Certaines stratégies d’adaptation prometteuses émergent. Des chercheurs de plusieurs universités côtières développent des programmes de reproduction sélective pour les espèces de mollusques qui démontrent une plus grande résilience aux conditions acides. Parallèlement, les technologies d’élimination du carbone axées spécifiquement sur la restauration de la chimie océanique attirent des investissements accrus.
Cependant, les experts soulignent qu’il reste essentiel de s’attaquer à la cause première. Une présentation récente a souligné que l’acidification des océans ne peut être arrêtée que par des réductions drastiques des émissions de carbone combinées à des technologies actives de captage du carbone. Sans ces mesures, le pH des océans devrait chuter de 0,3 à 0,4 unités supplémentaires d’ici la fin du siècle – un niveau jamais vu depuis plus de 14 millions d’années.
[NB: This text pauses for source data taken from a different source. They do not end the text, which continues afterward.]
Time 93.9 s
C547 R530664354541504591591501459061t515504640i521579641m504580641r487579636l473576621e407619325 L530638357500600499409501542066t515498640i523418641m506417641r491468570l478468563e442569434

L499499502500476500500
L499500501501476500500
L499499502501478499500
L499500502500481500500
“Le délai d’action continue de se comprimer,” avertit l’océanographe Dr James Wilson. “Ce que nous considérions autrefois comme un problème pour les générations futures est maintenant fermement une crise actuelle nécessitant une réponse immédiate.”
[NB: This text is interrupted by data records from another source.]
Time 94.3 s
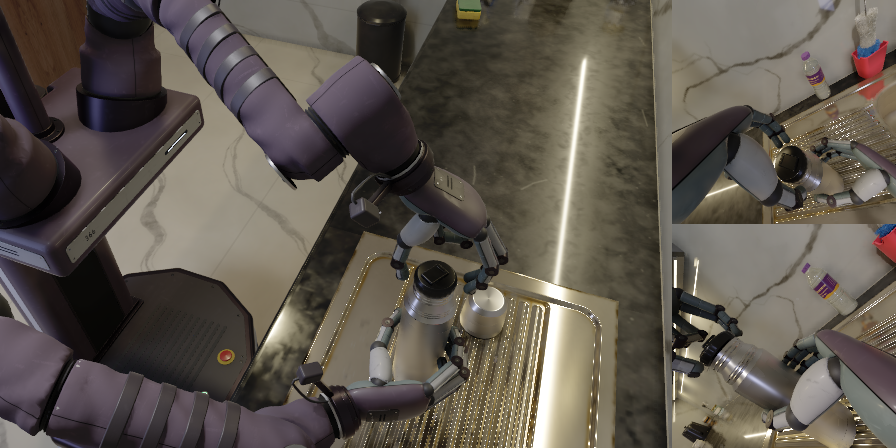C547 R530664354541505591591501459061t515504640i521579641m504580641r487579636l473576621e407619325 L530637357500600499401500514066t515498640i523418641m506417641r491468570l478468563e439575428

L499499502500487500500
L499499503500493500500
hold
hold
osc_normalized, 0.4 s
Alors que les décideurs politiques délibèrent sur les engagements climatiques, la question devient de plus en plus non pas si la chimie des océans changera, mais à quel point – et ce que cela signifie pour les milliards de personnes dans le monde qui dépendent d’océans sains pour leur alimentation, leurs revenus et leur identité culturelle. Pouvons-nous collectivement changer de cap assez rapidement pour prévenir des dommages irréversibles à l’un des systèmes de maintien de la vie les plus vitaux de la Terre?